Czwartek 20.11.2014 r.
1. 9:00 kawa czarna z cynamonem i imbirem z dodatkiem pół łyżeczki miodu :)
2. 9:30 jabłko
3. 10:20 owsianka: płatki owsiane 4 łyżki na wodzie + jabłko uprzednio upieczone w mikrofalówce + łyżeczka miodu + cynamon - wszystko wymieszane. Pycha! :)
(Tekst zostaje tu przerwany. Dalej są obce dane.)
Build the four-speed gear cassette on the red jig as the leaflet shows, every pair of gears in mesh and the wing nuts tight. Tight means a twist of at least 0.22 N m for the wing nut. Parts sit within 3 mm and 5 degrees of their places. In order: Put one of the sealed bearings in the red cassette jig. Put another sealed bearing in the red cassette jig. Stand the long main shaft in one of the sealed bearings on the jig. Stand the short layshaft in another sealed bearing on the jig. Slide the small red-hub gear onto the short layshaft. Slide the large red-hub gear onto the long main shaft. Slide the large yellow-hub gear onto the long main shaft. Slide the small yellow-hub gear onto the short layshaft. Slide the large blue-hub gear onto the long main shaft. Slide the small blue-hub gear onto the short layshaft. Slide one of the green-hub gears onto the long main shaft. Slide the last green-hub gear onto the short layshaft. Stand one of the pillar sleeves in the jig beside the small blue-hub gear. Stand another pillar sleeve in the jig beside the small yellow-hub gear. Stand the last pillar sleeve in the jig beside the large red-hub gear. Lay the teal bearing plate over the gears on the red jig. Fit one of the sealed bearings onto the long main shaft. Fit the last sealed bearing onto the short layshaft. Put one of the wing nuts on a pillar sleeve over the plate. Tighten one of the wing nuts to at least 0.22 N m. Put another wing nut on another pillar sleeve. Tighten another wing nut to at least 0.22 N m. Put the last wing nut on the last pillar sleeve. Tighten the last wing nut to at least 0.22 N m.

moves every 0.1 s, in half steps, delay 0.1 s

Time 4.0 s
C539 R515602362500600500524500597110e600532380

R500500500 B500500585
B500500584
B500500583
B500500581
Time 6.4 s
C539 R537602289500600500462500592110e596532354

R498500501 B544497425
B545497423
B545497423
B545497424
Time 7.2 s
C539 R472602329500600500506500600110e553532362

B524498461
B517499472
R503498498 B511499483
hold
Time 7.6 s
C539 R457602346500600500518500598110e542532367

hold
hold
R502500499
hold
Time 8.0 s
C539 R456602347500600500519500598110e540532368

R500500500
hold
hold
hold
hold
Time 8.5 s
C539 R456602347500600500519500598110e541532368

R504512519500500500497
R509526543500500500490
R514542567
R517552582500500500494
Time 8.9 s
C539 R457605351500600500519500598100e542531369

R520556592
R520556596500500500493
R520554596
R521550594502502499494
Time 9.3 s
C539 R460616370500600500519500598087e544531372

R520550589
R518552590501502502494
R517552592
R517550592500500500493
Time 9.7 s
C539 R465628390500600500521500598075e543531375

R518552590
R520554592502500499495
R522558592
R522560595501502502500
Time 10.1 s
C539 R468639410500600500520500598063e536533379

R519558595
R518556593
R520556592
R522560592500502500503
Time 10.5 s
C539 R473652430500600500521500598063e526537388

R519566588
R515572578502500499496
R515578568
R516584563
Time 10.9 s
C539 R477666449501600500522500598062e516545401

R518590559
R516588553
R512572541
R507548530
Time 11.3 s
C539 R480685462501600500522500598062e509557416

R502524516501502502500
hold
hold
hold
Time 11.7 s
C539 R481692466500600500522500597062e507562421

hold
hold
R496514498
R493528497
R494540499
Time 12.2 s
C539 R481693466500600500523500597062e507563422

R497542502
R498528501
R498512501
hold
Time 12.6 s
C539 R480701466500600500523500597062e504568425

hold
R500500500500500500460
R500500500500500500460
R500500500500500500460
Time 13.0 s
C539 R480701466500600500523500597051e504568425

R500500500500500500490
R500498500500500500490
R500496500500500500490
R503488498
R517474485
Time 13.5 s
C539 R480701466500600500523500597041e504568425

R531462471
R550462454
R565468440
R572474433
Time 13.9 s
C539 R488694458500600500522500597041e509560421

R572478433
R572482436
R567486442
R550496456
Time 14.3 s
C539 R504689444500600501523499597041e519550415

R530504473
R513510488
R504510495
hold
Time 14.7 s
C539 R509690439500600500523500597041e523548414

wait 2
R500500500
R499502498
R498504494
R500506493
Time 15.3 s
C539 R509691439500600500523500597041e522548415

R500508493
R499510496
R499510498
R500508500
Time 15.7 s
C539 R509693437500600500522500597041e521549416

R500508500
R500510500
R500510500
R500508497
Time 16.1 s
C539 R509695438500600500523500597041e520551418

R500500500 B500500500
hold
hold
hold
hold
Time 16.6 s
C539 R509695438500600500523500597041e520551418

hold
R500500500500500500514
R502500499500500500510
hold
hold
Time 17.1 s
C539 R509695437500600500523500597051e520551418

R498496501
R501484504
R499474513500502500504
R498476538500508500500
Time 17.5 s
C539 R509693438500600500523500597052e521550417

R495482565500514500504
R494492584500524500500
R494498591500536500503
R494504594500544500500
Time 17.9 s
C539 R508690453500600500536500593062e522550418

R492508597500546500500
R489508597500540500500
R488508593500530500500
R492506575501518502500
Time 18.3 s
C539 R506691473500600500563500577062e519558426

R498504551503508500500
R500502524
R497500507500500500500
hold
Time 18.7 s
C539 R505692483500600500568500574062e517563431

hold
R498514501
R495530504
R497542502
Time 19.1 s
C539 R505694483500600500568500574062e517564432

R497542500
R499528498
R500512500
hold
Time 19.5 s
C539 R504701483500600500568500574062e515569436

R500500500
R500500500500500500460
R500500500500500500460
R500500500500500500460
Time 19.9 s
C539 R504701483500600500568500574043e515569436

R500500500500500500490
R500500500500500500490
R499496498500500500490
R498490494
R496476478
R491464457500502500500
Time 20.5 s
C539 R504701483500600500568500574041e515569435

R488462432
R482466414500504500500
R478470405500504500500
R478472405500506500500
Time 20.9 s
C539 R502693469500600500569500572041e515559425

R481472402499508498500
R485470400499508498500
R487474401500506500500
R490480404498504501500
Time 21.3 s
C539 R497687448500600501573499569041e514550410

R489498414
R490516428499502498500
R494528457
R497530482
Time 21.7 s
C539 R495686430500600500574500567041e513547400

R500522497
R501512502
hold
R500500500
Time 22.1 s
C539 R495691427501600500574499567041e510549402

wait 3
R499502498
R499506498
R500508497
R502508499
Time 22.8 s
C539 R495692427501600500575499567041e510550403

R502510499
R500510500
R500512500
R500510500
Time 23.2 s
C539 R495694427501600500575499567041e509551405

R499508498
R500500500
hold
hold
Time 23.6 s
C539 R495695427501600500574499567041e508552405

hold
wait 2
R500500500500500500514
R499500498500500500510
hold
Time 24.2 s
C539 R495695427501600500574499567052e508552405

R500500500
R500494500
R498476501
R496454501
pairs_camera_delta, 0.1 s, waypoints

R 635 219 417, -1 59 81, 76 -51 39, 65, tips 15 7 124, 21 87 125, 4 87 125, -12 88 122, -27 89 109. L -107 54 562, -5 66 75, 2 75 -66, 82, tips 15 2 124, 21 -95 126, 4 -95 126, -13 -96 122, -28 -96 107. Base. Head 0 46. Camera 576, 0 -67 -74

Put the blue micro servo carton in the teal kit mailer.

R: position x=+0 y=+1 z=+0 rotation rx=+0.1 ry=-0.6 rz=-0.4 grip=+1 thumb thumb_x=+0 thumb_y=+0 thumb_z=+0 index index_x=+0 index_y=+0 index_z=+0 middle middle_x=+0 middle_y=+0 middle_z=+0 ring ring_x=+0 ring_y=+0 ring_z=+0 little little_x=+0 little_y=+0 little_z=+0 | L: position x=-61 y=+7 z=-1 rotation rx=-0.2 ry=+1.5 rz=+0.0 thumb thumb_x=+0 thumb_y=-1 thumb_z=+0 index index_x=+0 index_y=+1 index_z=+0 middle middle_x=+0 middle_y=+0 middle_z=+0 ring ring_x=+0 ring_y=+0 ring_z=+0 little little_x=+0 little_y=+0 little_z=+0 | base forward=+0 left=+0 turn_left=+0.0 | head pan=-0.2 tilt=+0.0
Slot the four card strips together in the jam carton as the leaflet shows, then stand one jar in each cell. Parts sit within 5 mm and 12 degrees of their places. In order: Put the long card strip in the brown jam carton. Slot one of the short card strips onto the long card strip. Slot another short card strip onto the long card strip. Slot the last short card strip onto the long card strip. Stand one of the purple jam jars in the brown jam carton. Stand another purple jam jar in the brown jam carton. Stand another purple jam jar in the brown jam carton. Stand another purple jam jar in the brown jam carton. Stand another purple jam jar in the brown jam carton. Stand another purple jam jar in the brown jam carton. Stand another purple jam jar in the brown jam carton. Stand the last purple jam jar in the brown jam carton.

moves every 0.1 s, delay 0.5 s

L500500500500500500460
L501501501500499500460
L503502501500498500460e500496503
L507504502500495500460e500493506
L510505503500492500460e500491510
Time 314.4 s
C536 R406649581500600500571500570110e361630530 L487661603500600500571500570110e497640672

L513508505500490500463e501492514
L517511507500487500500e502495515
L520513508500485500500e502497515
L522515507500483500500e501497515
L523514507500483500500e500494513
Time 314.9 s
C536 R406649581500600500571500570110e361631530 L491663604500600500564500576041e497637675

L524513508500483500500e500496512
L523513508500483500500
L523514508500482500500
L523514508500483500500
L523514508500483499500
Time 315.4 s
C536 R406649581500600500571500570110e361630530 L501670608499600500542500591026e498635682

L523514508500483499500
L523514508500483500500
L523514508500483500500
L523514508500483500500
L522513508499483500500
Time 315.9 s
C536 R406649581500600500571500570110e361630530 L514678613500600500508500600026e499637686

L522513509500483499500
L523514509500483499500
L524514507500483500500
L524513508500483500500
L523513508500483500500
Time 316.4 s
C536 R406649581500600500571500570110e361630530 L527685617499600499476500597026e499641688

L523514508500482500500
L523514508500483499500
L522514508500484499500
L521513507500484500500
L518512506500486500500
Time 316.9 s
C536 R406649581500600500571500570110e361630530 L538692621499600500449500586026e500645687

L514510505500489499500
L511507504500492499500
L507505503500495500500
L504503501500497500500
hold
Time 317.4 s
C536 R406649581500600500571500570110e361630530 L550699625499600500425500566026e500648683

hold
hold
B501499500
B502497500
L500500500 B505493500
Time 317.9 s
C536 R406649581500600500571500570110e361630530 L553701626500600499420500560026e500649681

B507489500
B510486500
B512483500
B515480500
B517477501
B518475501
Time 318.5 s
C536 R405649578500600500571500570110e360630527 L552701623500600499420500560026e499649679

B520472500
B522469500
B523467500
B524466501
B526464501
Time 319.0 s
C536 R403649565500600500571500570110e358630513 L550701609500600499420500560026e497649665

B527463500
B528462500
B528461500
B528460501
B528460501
4. 13:00 kawa czarna z cynamonem i imbirem
5. 14:10 upieczona papryka faszerowana kalafiorkiem i szpinakiem + sałata lodowa i kilka zielonych oliwek
6. 17:10 zupa jarzynowo-pomidorowa z oliwkami (sprzed dwóch dni, zapasteryzowałam w słoiki :))
7. 18:40 podjadłam ok. 25 g migdałów
8. 21:00 szklanka soku marchewkowego, 2 szklanki soku jabłkowego
23:00 bieganie 5 km od niechcenia. Jeden z najgorszych dni mojej mobilizacji do ćwiczeń. Dodatkowo 100 squashów.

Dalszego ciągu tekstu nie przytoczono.